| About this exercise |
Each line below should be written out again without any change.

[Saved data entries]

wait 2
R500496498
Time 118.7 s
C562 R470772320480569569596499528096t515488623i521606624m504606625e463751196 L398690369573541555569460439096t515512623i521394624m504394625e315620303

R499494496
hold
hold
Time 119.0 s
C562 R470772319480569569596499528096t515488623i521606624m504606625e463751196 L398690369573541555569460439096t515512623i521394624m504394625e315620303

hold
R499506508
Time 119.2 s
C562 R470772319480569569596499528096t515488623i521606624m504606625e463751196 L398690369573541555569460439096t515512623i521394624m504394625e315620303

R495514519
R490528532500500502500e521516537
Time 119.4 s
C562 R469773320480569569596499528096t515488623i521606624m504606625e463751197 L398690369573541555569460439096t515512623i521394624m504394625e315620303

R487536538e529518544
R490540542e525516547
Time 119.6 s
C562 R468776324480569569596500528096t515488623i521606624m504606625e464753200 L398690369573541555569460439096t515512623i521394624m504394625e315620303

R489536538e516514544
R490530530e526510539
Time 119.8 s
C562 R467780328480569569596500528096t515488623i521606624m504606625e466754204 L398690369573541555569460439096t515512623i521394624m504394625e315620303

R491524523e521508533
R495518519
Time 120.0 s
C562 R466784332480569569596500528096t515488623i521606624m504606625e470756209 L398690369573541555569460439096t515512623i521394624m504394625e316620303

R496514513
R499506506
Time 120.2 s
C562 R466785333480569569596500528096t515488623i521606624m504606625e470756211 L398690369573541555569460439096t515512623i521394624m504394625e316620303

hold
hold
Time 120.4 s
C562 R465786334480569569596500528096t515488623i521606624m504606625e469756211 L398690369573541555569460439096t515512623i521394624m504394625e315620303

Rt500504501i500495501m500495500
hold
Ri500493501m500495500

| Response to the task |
wait 2
R500496498
Time 118.7 s
C562 R470772320480569569596499528096t515488623i521606624m504606625e463751196 L398690369573541555569460439096t515512623i521394624m504394625e315620303

R499494496
hold
hold
Time 119.0 s
C562 R470772319480569569596499528096t515488623i521606624m504606625e463751196 L398690369573541555569460439096t515512623i521394624m504394625e315620303

hold
R499506508
Time 119.2 s
C562 R470772319480569569596499528096t515488623i521606624m504606625e463751196 L398690369573541555569460439096t515512623i521394624m504394625e315620303

R495514519
R490528532500500502500e521516537
Time 119.4 s
C562 R469773320480569569596499528096t515488623i521606624m504606625e463751197 L398690369573541555569460439096t515512623i521394624m504394625e315620303

R487536538e529518544
R490540542e525516547
Time 119.6 s
C562 R468776324480569569596500528096t515488623i521606624m504606625e464753200 L398690369573541555569460439096t515512623i521394624m504394625e315620303

R489536538e516514544
R490530530e526510539
Time 119.8 s
C562 R467780328480569569596500528096t515488623i521606624m504606625e466754204 L398690369573541555569460439096t515512623i521394624m504394625e315620303

R491524523e521508533
R495518519
Time 120.0 s
C562 R466784332480569569596500528096t515488623i521606624m504606625e470756209 L398690369573541555569460439096t515512623i521394624m504394625e316620303

R496514513
R499506506
Time 120.2 s
C562 R466785333480569569596500528096t515488623i521606624m504606625e470756211 L398690369573541555569460439096t515512623i521394624m504394625e316620303

hold
hold
Time 120.4 s
C562 R465786334480569569596500528096t515488623i521606624m504606625e469756211 L398690369573541555569460439096t515512623i521394624m504394625e315620303

Rt500504501i500495501m500495500
hold
Ri500493501m500495500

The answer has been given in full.